Tous parents, tous différents

Vous vous souvenez comme moi, peut-être, de cette exposition montée en 1993 dans le cadre du Musée de l’Homme à Paris intitulée « Tous parents, Tous différents ». On y présentait, entre autres, comment les généticiens parviennent à suivre les migrations grâce à la répartition des gènes dans la population humaine selon le principe : même gêne, égal, même ancêtre. A l’époque, on ne disposait que de quelques études pour établir les filiations des différentes communautés. Un programme de recherche de grande ampleur, intitulé Genographic Project, a débuté le 13 avril 2005. Lancé par la National Geographic Society et la société IBM, financé par la Waitt Family Fondation, ce projet vise à établir, sur une échelle sans précédent, la variabilité génétique des 6 milliards d’humains que compte la Terre. Cette recherche, d’une durée de cinq ans, dirigée par un généticien, Spencer Wells, entourés d’historiens, de linguistes et d’archéologues, va permettre de collecter des échantillons d’ADN de plus de 100000 individus, principalement dans des populations autochtones. Avec un budget de 40 millions de dollars, l’étude devrait aboutir à l’une des plus importantes banques de données sur la génétique des populations jamais constituées. Les marqueurs génétiques principalement utilisés sont l’ADN mitochondrial transmis par la mère, et le chromosome Y transmis par le père. Ils permettent de retrouver les groupes humains qui ont un ancêtre commun, et d’estimer quand il a vécu. Ainsi, l’objectif est de retracer les mouvements migratoires de l’humanité depuis 60000 ans.

TPTD
Extrait de l’affiche de l’exposition “Tous parents, tous différents”

En marge du projet scientifique, le Genographic Project permet aussi au grand public intéressé des pays industrialisés de connaître leurs racines.

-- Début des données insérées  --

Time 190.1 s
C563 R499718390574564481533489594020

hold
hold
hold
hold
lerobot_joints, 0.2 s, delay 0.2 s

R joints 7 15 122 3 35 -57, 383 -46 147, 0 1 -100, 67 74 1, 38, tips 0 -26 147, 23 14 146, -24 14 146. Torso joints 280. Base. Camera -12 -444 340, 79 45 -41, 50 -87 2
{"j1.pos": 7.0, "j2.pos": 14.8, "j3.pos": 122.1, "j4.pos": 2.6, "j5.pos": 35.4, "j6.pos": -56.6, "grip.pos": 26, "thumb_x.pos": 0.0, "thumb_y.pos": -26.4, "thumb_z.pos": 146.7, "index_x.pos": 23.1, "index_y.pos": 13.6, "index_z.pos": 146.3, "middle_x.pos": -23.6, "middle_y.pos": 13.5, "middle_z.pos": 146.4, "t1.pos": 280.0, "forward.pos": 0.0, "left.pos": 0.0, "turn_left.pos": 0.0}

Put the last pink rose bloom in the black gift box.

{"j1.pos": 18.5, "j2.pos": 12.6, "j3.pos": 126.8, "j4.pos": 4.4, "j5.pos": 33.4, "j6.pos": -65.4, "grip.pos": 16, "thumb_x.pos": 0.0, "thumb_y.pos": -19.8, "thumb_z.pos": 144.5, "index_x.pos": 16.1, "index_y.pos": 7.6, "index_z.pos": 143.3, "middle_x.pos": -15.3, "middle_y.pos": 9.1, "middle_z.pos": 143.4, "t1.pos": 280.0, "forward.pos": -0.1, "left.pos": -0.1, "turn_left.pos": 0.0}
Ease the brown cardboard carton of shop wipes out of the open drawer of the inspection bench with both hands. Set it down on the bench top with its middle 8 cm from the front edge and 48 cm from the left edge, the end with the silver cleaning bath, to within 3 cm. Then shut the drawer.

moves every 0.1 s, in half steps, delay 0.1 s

En achetant en ligne une trousse d’analyse à 100 dollars, tout un chacun peut réaliser lui-même un prélèvement buccal et l’envoyer au centre de recherche qui analyse soit l’ADN mitochondrial (provenant de la mère de la mère etc. de sa mère), soit le chromosome Y (provenant du père du père etc. de son père). La comparaison avec la base de données ainsi constituée permettra alors de connaître un peu mieux ses propres ancêtres, et de voir quel a été le parcours de sa famille depuis les origines de son lointain berceau africain.